病気Q&A「頭痛くありませんか?」

回答者 大泉生協病院 内科 井上 照大 先生

(聞き手 編集部)


過ごしやすい時期になってきましたが、皆様いかがお過ごしでしょうか。今回は頭痛についてお題を頂いたのでお話します。
さて突然ですが皆さん、頭は痛くないですか?私は不慣れな原稿を依頼されて頭が痛いです。
冗談はさておき、頭痛の種や頭が痛い話など、頭痛は困りごとの代名詞として使われることがありますよね。頭痛はそれくらい一般的な症状であり、皆さんも一度は経験したことがあるのではないでしょうか。一説によると90%以上の人が一生のうちに何らかの頭痛を経験し、日本人の4割くらいが慢性的な頭痛に悩んでいるそうです。このように頭痛はありふれた症状なわけですが、その原因は色々とあり、中には注意が必要なものもあります。
それでは、皆様の頭が痛くならないよう、なるべくわかりやすく説明していきます。

Q そもそも頭痛とは?

A そもそも頭痛とは頭部の一部あるいは全体の痛みの総称のことを言います。原因から一次性頭痛、二次性頭痛に分類されます。
頭蓋内に限らず頭痛の原因となる何らかの疾患があって発生する頭痛を二次性頭痛と言います。すなわち原因がはっきりしないものを一次性頭痛と言います。
頭痛の訴えで外来を受診される方のほとんどがこの一次性頭痛で、よく耳にする片頭痛や緊張型頭痛はこれに含まれます。一次性頭痛はたいていの場合、慢性的に繰り返しており、いつも同じ性質です。詳細な治療については成書に譲りますが、一次性頭痛の発作時には一般的な鎮痛薬を使うことが多いです。
また片頭痛発作にはトリプタン製剤を使用することもあります。片頭痛発作の予防としては睡眠時間の確保や節酒などの生活習慣の改善に加え、カルシウム拮抗薬や三環系抗うつ薬がありますが、今年CGRP関連抗体治療薬が本邦でも承認され、治療の幅が広がっています。

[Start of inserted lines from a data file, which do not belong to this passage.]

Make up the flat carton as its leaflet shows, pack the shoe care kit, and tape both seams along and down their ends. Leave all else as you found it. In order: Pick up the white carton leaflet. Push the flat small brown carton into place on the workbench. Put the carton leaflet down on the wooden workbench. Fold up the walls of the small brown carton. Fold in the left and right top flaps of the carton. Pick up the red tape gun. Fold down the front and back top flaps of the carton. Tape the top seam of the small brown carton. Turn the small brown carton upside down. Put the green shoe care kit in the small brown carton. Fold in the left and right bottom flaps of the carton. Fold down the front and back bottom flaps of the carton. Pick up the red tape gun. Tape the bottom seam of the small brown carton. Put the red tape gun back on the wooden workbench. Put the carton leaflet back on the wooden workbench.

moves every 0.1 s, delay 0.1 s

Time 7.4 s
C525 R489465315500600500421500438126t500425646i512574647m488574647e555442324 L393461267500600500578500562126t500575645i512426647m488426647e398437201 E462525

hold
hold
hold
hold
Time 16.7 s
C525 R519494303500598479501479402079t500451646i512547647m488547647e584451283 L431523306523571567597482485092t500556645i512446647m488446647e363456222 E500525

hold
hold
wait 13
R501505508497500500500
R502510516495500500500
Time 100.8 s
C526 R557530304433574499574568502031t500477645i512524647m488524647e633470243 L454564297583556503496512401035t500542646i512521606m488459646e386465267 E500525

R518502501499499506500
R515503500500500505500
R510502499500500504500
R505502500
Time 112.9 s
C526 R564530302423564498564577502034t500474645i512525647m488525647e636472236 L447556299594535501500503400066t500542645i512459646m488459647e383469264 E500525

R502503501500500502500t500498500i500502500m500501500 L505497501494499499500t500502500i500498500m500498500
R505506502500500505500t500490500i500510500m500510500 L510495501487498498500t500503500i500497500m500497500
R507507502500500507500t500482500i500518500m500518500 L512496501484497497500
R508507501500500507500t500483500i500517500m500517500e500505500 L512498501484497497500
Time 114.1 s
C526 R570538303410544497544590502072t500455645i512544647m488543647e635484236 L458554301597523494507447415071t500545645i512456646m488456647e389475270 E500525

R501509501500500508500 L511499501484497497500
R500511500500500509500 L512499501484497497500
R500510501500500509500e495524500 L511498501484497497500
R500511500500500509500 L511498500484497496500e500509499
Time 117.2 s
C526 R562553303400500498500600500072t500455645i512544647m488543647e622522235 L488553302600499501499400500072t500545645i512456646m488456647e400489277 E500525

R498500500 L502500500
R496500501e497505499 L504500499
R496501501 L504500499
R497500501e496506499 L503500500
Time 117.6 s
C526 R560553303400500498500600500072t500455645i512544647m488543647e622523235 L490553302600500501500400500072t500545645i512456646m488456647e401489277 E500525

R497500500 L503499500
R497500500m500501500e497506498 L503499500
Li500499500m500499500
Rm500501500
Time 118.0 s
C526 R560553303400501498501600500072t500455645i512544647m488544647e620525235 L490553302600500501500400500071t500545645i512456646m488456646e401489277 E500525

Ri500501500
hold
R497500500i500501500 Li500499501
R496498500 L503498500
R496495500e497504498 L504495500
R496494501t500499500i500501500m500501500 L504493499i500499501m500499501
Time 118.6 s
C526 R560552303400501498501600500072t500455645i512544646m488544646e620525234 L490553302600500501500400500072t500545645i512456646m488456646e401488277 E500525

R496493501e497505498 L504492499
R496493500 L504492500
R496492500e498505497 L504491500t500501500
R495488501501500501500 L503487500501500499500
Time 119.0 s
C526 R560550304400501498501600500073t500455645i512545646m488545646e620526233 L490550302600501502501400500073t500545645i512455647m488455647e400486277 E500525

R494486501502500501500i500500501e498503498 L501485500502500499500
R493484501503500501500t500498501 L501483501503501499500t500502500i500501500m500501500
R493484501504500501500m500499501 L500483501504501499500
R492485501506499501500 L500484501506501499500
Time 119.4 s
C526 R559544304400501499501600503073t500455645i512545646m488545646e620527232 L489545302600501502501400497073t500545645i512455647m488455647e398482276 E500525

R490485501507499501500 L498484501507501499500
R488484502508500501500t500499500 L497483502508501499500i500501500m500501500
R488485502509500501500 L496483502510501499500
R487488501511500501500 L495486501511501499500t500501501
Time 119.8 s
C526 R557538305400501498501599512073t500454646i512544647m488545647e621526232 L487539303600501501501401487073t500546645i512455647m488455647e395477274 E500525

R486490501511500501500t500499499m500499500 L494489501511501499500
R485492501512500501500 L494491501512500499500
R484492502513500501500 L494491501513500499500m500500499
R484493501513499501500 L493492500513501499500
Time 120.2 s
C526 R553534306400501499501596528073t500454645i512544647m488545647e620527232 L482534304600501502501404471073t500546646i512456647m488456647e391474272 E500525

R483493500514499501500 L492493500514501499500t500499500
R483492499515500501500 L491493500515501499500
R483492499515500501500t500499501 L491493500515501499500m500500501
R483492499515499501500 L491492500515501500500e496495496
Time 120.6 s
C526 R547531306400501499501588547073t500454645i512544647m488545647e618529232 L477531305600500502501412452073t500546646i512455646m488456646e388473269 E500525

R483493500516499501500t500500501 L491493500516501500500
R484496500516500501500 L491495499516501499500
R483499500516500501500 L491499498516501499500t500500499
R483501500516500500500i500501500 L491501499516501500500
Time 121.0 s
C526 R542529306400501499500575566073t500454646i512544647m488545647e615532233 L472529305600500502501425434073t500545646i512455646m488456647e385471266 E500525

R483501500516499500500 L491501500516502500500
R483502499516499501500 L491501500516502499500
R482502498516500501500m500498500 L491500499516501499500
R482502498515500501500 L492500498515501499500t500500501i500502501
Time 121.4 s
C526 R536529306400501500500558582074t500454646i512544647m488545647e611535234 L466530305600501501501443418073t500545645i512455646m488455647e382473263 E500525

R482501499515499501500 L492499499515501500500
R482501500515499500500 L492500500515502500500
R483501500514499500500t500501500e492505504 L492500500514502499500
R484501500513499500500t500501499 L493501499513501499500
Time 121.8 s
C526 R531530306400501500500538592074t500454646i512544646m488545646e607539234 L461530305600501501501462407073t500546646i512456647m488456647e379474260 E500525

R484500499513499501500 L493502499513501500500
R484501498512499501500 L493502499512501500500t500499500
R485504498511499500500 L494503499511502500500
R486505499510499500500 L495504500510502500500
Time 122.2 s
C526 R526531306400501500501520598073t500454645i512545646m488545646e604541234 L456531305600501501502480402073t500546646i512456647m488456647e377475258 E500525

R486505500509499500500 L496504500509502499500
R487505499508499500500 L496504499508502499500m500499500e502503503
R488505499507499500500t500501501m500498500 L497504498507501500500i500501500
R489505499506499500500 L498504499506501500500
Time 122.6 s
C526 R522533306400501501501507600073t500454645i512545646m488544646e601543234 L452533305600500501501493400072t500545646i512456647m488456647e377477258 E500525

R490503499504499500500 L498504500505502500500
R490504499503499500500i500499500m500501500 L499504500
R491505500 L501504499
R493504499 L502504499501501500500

一つ注意点として鎮痛薬の飲みすぎでも頭痛が出ることがあります。このような頭痛を薬剤乱用頭痛と言います。鎮痛薬以外にカフェイン(コーヒー、緑茶、コーラ、栄養ドリンクなど)でも起きますので、気を付けてくださいね。

Q 早期受診が必要な頭痛とは?

イラストA 一次性頭痛は患者さんとしてはもちろんつらいのですが、一般的には二次性頭痛の方が生命や予後にかかわることが多く、緊急治療を要します。なので、頭痛の診療はまずは二次性頭痛を除外するところから始まります。
二次性頭痛の原因となる疾患としては、くも膜下出血や脳出血、頭蓋内動脈解離、髄膜炎などが挙げられます。聞いただけで危ないと思いますよね。でも一次性と二次性かなんて自分ではわかりませんよね。
そこで以下に二次性頭痛を疑う危険兆候(レッドフラッグサイン)を示します。

  1. 突然の頭痛
  2. 今までに経験したことがない頭痛
  3. いつもと様子の異なる頭痛
  4. 頻度と程度が増えていく頭痛
  5. 50歳以降に初発の頭痛
  6. 神経脱落症状(言語障害や麻痺など)を有する頭痛
  7. 癌や免疫不全の病態を有する患者の頭痛
  8. 精神症状を有する患者の頭痛
  9. 発熱・項部硬直・髄膜刺激症状を有する頭痛

今、頭痛があるあなた、大丈夫でしたか?もし一つでも当てはまるようなら、早期の受診をお勧めします。
ここまでお読みくださりありがとうございました。頭痛には様々な原因があり一括りにできないのですが、本稿が皆様のご理解の一助になれば幸いです。昨今はマスクを長時間着用することによるマスク頭痛なるものも言われるようになってきております。
コロナ禍で頭の痛い日々が続きますが、どうぞお気をつけてお過ごしください。